17 Toen Jozef zag, dat zijn vader zijn rechterhand op het hoofd van Efraim legde, zo was het kwaad in zijn ogen, en hij ondervatte zijns vaders hand, om die van het hoofd van Efraim op het hoofd van Manasse af te brengen.
Et Joseph vit que son père posait sa main droite sur la tête d’Éphraïm, et cela fut mauvais à ses yeux; et il saisit la main de son père pour la détourner de dessus la tête d’Éphraïm [et la poser] sur la tête de Manassé.
18 En Jozef zeide tot zijn vader: Niet alzo, mijn vader! want deze is de eerstgeborene; leg uw rechterhand op zijn hoofd.
Et Joseph dit à son père: Pas ainsi, mon père; car celui-ci est le premier-né; mets ta main droite sur sa tête.
19 Maar zijn vader weigerde het, en zeide: Ik weet het, mijn zoon! ik weet het; hij zal ook tot een volk worden, en hij zal ook groot worden; maar nochtans zal zijn kleinste broeder groter worden dan hij, en zijn zaad zal een volle menigte van volkeren worden.
Et son père refusa, disant: Je le sais, mon fils, je le sais; lui aussi deviendra un peuple, et lui aussi sera grand; toutefois son frère, qui est le plus jeune, sera plus grand que lui, et sa semence sera une plénitude de nations.
20 Alzo zegende hij ze te dien dage, zeggende: In u zal Israel zegenen, zeggende: God zette u als Efraim en als Manasse! En hij zette Efraim voor Manasse.
Et il les bénit ce jour-là, disant: En toi Israël bénira, disant: Dieu te rende tel qu’Éphraïm et que Manassé!

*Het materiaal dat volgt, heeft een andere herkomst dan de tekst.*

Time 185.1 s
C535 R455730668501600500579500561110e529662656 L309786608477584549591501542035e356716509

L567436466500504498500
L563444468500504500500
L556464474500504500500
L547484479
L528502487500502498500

Et il mit Éphraïm avant Manassé.
21 Daarna zeide Israel tot Jozef: Zie, ik sterf; maar God zal met ulieden wezen, en Hij zal u wederbrengen in het land uwer vaderen.
Et Israël dit à Joseph: Voici, je meurs; et Dieu sera avec vous, et vous fera retourner dans le pays de vos pères.
22 En ik heb u een stuk lands gegeven boven uw broederen; hetwelk ik, met mijn zwaard en met mijn boog, uit de hand der Amorieten genomen heb.
Et moi, je te donne, de plus qu’à tes frères, une portion que j’ai prise de la main de l’Amoréen avec mon épée et mon arc.